You might want to tell us more about your problem and then you could get
more specific advice. Eg if number of observations >> number of distinct
values, you could simply count them in a Dict.

Best,

Tamas

On Tue, Jan 06 2015, Tomas Mikoviny <tomas.m...@gmail.com> wrote:

> Hi,
> I was just wondering if anyone knows if there is a package that implements
> *fast* running median/mean algorithms?
>
> Thanks a lot...
>

Tim Holy

unread,
Jan 6, 2015, 12:37:24 PM1/6/15
to julia...@googlegroups.com
For running mean, cumsum gives you an easy approach, if you don't mind a
little floating-point error.

--Tim

On Tuesday, January 06, 2015 09:17:59 AM Kevin Squire wrote:
> Hi Tomas,
> I'm bit aware of any (though they might exist).

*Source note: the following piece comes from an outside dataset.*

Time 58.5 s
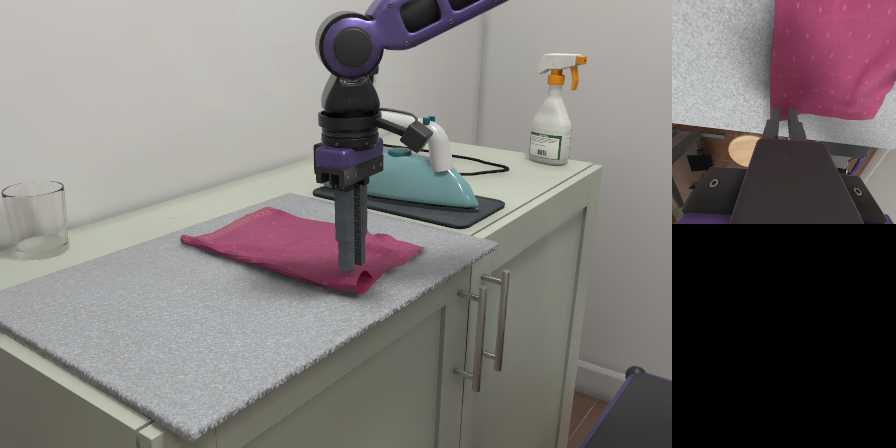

It might help if you gave a
> little more context--what kind of data are you working with?
>
> Cheers,
> Kevin
>
> On Tuesday, January 6, 2015, Tomas Mikoviny <tomas.m...@gmail.com>
>
> wrote:
> > Hi,
> > I was just wondering if anyone knows if there is a package that implements
> > *fast* running median/mean algorithms?
> >
> > Thanks a lot...

Tomas Mikoviny

unread,
Jan 6, 2015, 2:33:19 PM1/6/15
to julia...@googlegroups.com
Hi Kevin, 

generally I'm trying to do baseline correction on mass spectra with ~300000 bins. I've tried several algorithms to evaluate baseline but the ones working the best implement running median and mean. I've just got mean sorted out via cumsum trick in coincidence with Tim's suggestion (found some MATLAB discussion on that). Although I'll check Tamas' suggestion too.

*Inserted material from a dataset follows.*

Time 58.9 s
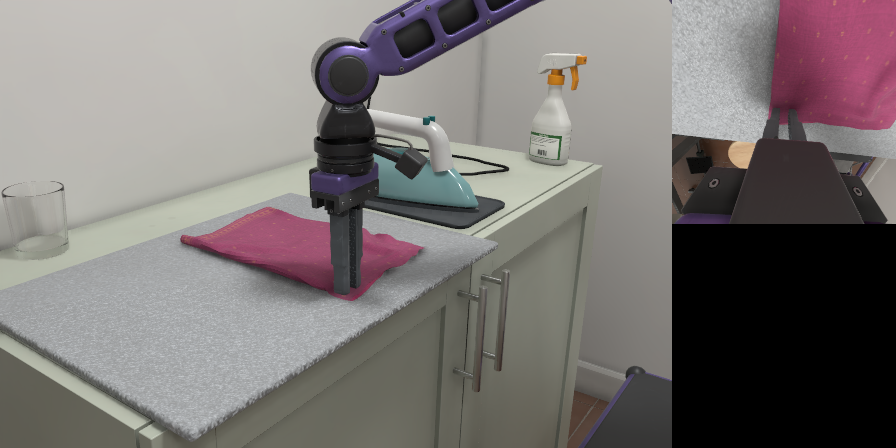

I've got stacked with running median that would have reasonable performance since computer has to crunch runmed of array of 200 x 300000 within couple of seconds (max) to manage online analysis. 

Tomas Mikoviny

unread,
Jan 6, 2015, 3:20:25 PM1/6/15
to julia...@googlegroups.com
indeed very efficient approach... you've nailed it again Tim

thank you

Tomas Mikoviny

unread,
Jan 6, 2015, 3:32:12 PM1/6/15
to julia...@googlegroups.com
Tamas, thanks for the quantile reference - I'm just immersed in that paper.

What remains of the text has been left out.